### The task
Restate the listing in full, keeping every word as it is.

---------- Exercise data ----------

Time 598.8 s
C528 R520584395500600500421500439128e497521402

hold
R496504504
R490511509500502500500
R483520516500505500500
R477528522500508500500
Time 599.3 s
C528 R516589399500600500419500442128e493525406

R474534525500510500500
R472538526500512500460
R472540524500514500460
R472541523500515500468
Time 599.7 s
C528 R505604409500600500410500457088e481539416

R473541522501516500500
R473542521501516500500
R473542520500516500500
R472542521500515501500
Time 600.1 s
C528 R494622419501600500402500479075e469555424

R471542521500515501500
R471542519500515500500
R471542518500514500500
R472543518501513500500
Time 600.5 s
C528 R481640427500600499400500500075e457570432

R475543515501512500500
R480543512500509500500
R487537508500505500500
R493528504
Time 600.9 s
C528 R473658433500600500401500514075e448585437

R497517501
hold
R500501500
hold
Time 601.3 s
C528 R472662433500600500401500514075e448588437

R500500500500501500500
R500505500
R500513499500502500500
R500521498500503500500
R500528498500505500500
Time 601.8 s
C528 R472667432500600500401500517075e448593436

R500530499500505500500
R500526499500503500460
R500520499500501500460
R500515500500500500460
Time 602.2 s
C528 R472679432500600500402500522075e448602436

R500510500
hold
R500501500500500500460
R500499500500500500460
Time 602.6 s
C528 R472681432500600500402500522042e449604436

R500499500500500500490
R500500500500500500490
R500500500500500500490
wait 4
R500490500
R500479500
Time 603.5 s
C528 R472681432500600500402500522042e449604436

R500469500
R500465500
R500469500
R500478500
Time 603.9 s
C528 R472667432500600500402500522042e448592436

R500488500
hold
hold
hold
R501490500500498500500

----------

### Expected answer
Time 598.8 s
C528 R520584395500600500421500439128e497521402

hold
R496504504
R490511509500502500500
R483520516500505500500
R477528522500508500500
Time 599.3 s
C528 R516589399500600500419500442128e493525406

R474534525500510500500
R472538526500512500460
R472540524500514500460
R472541523500515500468
Time 599.7 s
C528 R505604409500600500410500457088e481539416

R473541522501516500500
R473542521501516500500
R473542520500516500500
R472542521500515501500
Time 600.1 s
C528 R494622419501600500402500479075e469555424

R471542521500515501500
R471542519500515500500
R471542518500514500500
R472543518501513500500
Time 600.5 s
C528 R481640427500600499400500500075e457570432

R475543515501512500500
R480543512500509500500
R487537508500505500500
R493528504
Time 600.9 s
C528 R473658433500600500401500514075e448585437

R497517501
hold
R500501500
hold
Time 601.3 s
C528 R472662433500600500401500514075e448588437

R500500500500501500500
R500505500
R500513499500502500500
R500521498500503500500
R500528498500505500500
Time 601.8 s
C528 R472667432500600500401500517075e448593436

R500530499500505500500
R500526499500503500460
R500520499500501500460
R500515500500500500460
Time 602.2 s
C528 R472679432500600500402500522075e448602436

R500510500
hold
R500501500500500500460
R500499500500500500460
Time 602.6 s
C528 R472681432500600500402500522042e449604436

R500499500500500500490
R500500500500500500490
R500500500500500500490
wait 4
R500490500
R500479500
Time 603.5 s
C528 R472681432500600500402500522042e449604436

R500469500
R500465500
R500469500
R500478500
Time 603.9 s
C528 R472667432500600500402500522042e448592436

R500488500
hold
hold
hold
R501490500500498500500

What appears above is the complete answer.